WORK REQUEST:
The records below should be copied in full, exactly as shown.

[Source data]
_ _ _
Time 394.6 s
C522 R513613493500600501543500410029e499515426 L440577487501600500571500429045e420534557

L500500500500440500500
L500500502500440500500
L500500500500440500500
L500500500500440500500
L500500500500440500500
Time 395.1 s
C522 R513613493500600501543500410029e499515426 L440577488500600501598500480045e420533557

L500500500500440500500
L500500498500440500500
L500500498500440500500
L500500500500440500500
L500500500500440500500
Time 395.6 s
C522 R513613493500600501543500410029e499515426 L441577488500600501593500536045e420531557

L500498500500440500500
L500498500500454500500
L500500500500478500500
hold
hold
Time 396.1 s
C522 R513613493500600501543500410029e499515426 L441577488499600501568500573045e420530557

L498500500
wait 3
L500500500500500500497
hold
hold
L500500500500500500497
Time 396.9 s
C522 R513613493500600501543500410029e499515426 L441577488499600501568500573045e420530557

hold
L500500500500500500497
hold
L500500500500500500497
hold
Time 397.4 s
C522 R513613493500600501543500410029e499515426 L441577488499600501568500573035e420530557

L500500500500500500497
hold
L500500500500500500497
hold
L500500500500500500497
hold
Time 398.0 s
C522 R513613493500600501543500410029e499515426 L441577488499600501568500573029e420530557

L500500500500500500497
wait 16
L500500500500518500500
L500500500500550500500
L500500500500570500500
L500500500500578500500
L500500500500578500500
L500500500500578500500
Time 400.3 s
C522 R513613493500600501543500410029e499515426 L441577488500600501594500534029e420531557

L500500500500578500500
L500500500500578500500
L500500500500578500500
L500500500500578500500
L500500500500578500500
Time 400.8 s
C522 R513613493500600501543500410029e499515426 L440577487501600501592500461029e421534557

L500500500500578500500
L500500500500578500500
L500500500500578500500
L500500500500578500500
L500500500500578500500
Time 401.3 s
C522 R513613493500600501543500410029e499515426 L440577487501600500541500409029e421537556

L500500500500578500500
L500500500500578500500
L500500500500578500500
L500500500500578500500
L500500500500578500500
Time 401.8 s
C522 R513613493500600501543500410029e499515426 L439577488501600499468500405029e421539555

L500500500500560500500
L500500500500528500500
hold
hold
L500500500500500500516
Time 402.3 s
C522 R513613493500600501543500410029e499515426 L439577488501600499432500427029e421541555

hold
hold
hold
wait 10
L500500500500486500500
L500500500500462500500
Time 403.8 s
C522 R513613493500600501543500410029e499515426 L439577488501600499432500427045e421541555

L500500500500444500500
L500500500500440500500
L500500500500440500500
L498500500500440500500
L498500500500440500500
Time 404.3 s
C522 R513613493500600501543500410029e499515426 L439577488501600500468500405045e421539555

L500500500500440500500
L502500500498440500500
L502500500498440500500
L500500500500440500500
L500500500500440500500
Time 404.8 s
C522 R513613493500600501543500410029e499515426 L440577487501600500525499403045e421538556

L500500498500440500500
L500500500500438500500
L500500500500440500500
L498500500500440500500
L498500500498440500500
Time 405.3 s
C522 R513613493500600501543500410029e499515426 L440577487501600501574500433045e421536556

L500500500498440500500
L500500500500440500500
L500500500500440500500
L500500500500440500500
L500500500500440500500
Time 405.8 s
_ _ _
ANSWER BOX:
Time 394.6 s
C522 R513613493500600501543500410029e499515426 L440577487501600500571500429045e420534557

L500500500500440500500
L500500502500440500500
L500500500500440500500
L500500500500440500500
L500500500500440500500
Time 395.1 s
C522 R513613493500600501543500410029e499515426 L440577488500600501598500480045e420533557

L500500500500440500500
L500500498500440500500
L500500498500440500500
L500500500500440500500
L500500500500440500500
Time 395.6 s
C522 R513613493500600501543500410029e499515426 L441577488500600501593500536045e420531557

L500498500500440500500
L500498500500454500500
L500500500500478500500
hold
hold
Time 396.1 s
C522 R513613493500600501543500410029e499515426 L441577488499600501568500573045e420530557

L498500500
wait 3
L500500500500500500497
hold
hold
L500500500500500500497
Time 396.9 s
C522 R513613493500600501543500410029e499515426 L441577488499600501568500573045e420530557

hold
L500500500500500500497
hold
L500500500500500500497
hold
Time 397.4 s
C522 R513613493500600501543500410029e499515426 L441577488499600501568500573035e420530557

L500500500500500500497
hold
L500500500500500500497
hold
L500500500500500500497
hold
Time 398.0 s
C522 R513613493500600501543500410029e499515426 L441577488499600501568500573029e420530557

L500500500500500500497
wait 16
L500500500500518500500
L500500500500550500500
L500500500500570500500
L500500500500578500500
L500500500500578500500
L500500500500578500500
Time 400.3 s
C522 R513613493500600501543500410029e499515426 L441577488500600501594500534029e420531557

L500500500500578500500
L500500500500578500500
L500500500500578500500
L500500500500578500500
L500500500500578500500
Time 400.8 s
C522 R513613493500600501543500410029e499515426 L440577487501600501592500461029e421534557

L500500500500578500500
L500500500500578500500
L500500500500578500500
L500500500500578500500
L500500500500578500500
Time 401.3 s
C522 R513613493500600501543500410029e499515426 L440577487501600500541500409029e421537556

L500500500500578500500
L500500500500578500500
L500500500500578500500
L500500500500578500500
L500500500500578500500
Time 401.8 s
C522 R513613493500600501543500410029e499515426 L439577488501600499468500405029e421539555

L500500500500560500500
L500500500500528500500
hold
hold
L500500500500500500516
Time 402.3 s
C522 R513613493500600501543500410029e499515426 L439577488501600499432500427029e421541555

hold
hold
hold
wait 10
L500500500500486500500
L500500500500462500500
Time 403.8 s
C522 R513613493500600501543500410029e499515426 L439577488501600499432500427045e421541555

L500500500500444500500
L500500500500440500500
L500500500500440500500
L498500500500440500500
L498500500500440500500
Time 404.3 s
C522 R513613493500600501543500410029e499515426 L439577488501600500468500405045e421539555

L500500500500440500500
L502500500498440500500
L502500500498440500500
L500500500500440500500
L500500500500440500500
Time 404.8 s
C522 R513613493500600501543500410029e499515426 L440577487501600500525499403045e421538556

L500500498500440500500
L500500500500438500500
L500500500500440500500
L498500500500440500500
L498500500498440500500
Time 405.3 s
C522 R513613493500600501543500410029e499515426 L440577487501600501574500433045e421536556

L500500500498440500500
L500500500500440500500
L500500500500440500500
L500500500500440500500
L500500500500440500500
Time 405.8 s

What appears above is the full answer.